Laboratoire Pathologie Humaine Biomédecine et Environnement, Faculté de Médecine et de Pharmacie de Fès (FMPF), Université Sidi Mohammed Ben Abdellah (USMBA), Fès, Morocco.
Service de traumato-orthopédie pédiatrique, CHU Hassan II. Laboratoire Pathologie humaine Biomédecine et Environnement. Faculté de Médecine et de Pharmacie, Université Sidi Mohamemd Ben Abdellah, Fès, Morocco.
BMC Infect Dis. 2021 Jul 20;21(1):697. doi: 10.1186/s12879-021-06361-8.
The progress of diagnostic strategies and molecular methods improved the detection of Kingella kingae in bone and joint infections, and now, Kingella kingae is being increasingly recognized as the most frequent cause of bone and joint infection BJI in early childhood. The main objective of this prospective study is to report the frequency of Kingella Kingae in negative culture bone and joint pediatric infections, and to describe the clinical and biologic features of these children.

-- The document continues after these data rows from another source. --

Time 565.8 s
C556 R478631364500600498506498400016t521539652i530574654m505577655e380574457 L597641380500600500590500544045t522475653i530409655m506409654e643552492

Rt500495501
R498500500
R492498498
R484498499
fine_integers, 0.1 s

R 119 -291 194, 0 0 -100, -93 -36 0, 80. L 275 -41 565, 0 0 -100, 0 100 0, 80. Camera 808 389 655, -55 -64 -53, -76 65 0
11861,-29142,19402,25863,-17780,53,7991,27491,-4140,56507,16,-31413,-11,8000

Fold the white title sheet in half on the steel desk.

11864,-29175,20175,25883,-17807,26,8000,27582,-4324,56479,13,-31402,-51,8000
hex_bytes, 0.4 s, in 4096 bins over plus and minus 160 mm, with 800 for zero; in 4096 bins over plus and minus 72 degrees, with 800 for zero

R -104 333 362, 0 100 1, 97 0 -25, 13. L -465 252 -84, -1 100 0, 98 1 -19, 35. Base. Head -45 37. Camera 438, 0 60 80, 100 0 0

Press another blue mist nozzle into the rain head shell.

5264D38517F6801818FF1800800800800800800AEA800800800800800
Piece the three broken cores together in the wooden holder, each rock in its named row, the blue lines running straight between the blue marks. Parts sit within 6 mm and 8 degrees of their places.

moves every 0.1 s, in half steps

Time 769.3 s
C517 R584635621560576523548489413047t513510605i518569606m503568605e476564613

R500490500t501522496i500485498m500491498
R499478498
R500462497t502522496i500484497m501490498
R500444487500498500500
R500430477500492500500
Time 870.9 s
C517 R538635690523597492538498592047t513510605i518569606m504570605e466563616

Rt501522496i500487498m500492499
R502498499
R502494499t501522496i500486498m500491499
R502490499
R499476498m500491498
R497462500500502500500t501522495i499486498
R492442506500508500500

From December 2016 to June 2019, we selected all hospitalized patients with suspected BJI. When culture was negative on the fifth day, children under 10 years were subsequently included in the study, and PCR assay was performed systematically for researching K. kingae specific gene cpn60. Microbial culture and identification were made using standard bacteriological methods. The demographics, clinical, laboratory, radiographic and clinical features were reviewed from medical records.
We enrolled 65 children with culture negative BJI, 46 of them having under 10 years old have been screened for the cpn60 gene. Thus, the gene encoding Kingella kingae was positive for 27 BJI cases (58.7%). The mean age of children was 3.02 years, 55.6% were aged 6 months-4 years and 29.6% of them were aged 5-10 years. The male to female ratio was 1.7 and 16 cases (59.26%) occurred during the fall-winter period. The most frequent BJI type was septic arthritis (77.8%) and the most affected sites were knee (51.9%) and hip (37.0%). We recorded a mild clinical picture with normal to mildly raised inflammatory markers. All patients had good clinical and functional outcomes, with no serious orthopedic sequelae..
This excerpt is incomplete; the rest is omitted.